This is a continuation to my earlier post “Is Chastising Build Breakers Correct?” in the spirit of practising Blameless CI.
In most of the teams that I have worked with, the build breaker is frowned upon, sometimes treated like a criminal. Until recently, even the Jenkins build monitor called the person who committed just before a failing build as a ‘culprit’.
Though there is no denying that developer’s inattention to detail causes some build failures but developer’s negligence is not the only cause of a build failure.
This drove me into writing a non-exhaustive list of ways, based on my experience, in which the wrong person gets blamed for a build failure just because he/she happened to be the last one to push a code change.
a. People Involved
Here are the names that I would like to give to the people involved in illustrations.
I - Myself, the sorry soul who gets blamed for the build failure X - Previous Committer, who pushed a commit after my checkout
b. Steps followed by developer to push new changes (assuming git)
- I checkout the code
- I make changes
- I run tests
- I commit
- I push my commit to upstream (Rely on IntelliJ or IDE to rebase my commit on top of any commit that came in after my checkout - Essentially do a git pull and then a git push)
REMEMBER! It is very important and urgent for me to push as soon as the rebase happens or else someone will commit in the meantime and I have to rebase again. If you understand this fact clearly, there is no need to struggle to understand any items in the following list.
The situation gets even more complicated if I have a pre-commit code review system like Gerrit, where I do not have control on how long it takes for a reviewer to give an approval.
Now that you know what the context is, here are the 21 instances. Oh wait! Remember! This is not an exhaustive list.
21 Instances Where …
- I add a variable ‘myVar’ for some purpose. X also added a variable ‘myVar’ for a different purpose. This applies to names of class, method or any other identifier.
- X deleted property/method of a class that my code uses.
- X added an additional parameter to a method that my new code calls. This applies to removing/reshuffling parameters too.
- X upgraded a library that the code is dependent on. My code calls a method that is unsupported in new version but supported in old version. This applies to downgrading versions too.
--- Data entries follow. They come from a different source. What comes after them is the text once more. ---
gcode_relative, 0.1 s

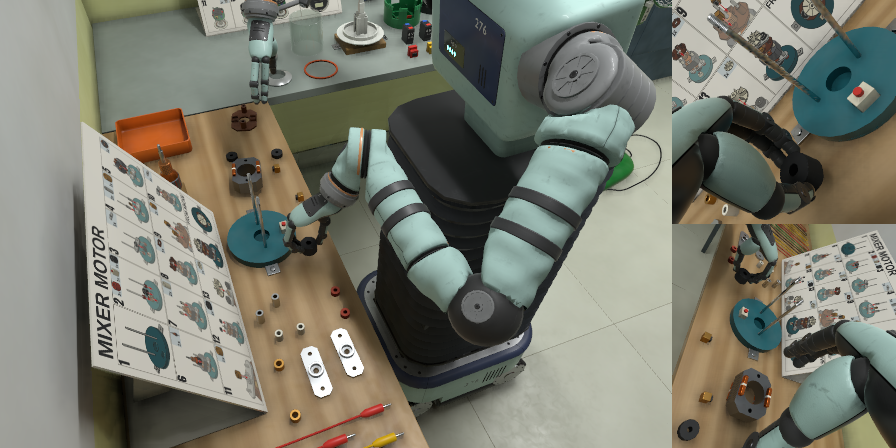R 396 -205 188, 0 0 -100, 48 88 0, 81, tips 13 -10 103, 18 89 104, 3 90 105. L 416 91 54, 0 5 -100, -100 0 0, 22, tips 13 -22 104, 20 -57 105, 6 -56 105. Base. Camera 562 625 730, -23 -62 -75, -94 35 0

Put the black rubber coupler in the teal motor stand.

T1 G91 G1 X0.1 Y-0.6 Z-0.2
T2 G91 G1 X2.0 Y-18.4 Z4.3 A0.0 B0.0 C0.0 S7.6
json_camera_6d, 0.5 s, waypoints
- I added a new test. X pushed code that does not pass my new test’s expectations
- I write a test, taking some pre-conditions for granted, because that is always the case so far. X pushed a test, which while running, will mess with the expected pre-conditions of my new test. For example, test written by X might change a global variable to a value that will cause my new test to fail. This is not an issue in case of tech stacks which provide clean slate for each test.
- I write a UI test that opens a dialog and checks its contents. X pushed a test that opens a modal dialog but forgot to close the modal dialog at the end of the test. This would prevent my test from even opening up my expected dialog.
- I wrote an integration test that traverses the following classes : A-> B-> C. I wrote mocks for C. Meanwhile, X committed a test that mocks class B and let his test share my test’s environment. This is not an issue in case of tech stacks which provide clean slate for each test.
Incorrect CI Configuration
- Recent breaking change in CI Job configuration.
- CI job generates an artifact/file based on the source files that I have in repository. I deleted a source file in the last commit. Expectation is that the generated file is also not present during building. But, CI job’s workspace still contains the last generated copy of the artifact, even if the source file is deleted from the repository. For example, I delete a class but my CI job has the .class file that was generated from the earlier build. Same is the case with typescript compilation from .ts files to .js files. This is usually a case where ‘not clean’ or incremental builds are performed (which is actually a good thing in some cases).
- Till date, CI has been showing ‘green’ all time because of misconfiguration. Just before I pushed my commit, the CI job was corrected to show the actual results.
- Another job is configured to use/modify the directory that my job also uses. Namespacing/isolation issues.
Build Environment Issues
- The test database ran out of space just before my commit. This does not apply to cases where a database is created fresh with every build.
- The CI server ran out of disk space just before my commit.
- The database/external service used by the CI job to run the build/tests was upgraded just before my commit.
- Changes were being done on Access Control Lists of environments during the time my commit was being validated.
- AWS has forcefully terminated the EC2 instances used by CI job for some reason just when my commit was being validated. (For example, doubtful malicious activity, overdues, etc)
Just Setting up - Starting Troubles
- The step to run tests in CI job was enabled just before my commit
- X committed a test configuration file (especially something like karma.conf.js file) that would include my new files and fail when my new files are run inside tests.
- CI job was using a trial version of a software involved in the build process till date. Now upgraded to paid version which enforces more stringent standards.
- New rule added to SONAR (or any static code check) just before my commit.
- There are ways to avoid a lot of the above wrong failures. But, rarely, many of them fall under the control of an individual developer. These preventive measures either end up with architects or the maintainers of CI environments, who, in fortunate cases, are part of development teams (Devops anyone??) and in most cases not.
Moreover, this list is not even exhaustive. I wrote this list from my context of work. I am sure the readers will come up with scenarios that fit their individual contexts.
What do we learn from this?
Single piece of learning that I would take away from this list is this:
Blaming the last committer for a build failure, without looking into the details, is just plainly gross and offensive!
It is more efficient and cheaper to concentrate on ‘fixing’ builds rather than concentrating on ostracizing the build breaker.
What are your thoughts on this? I would love to know your view-points, particularly if I am fortunate to be corrected by yours.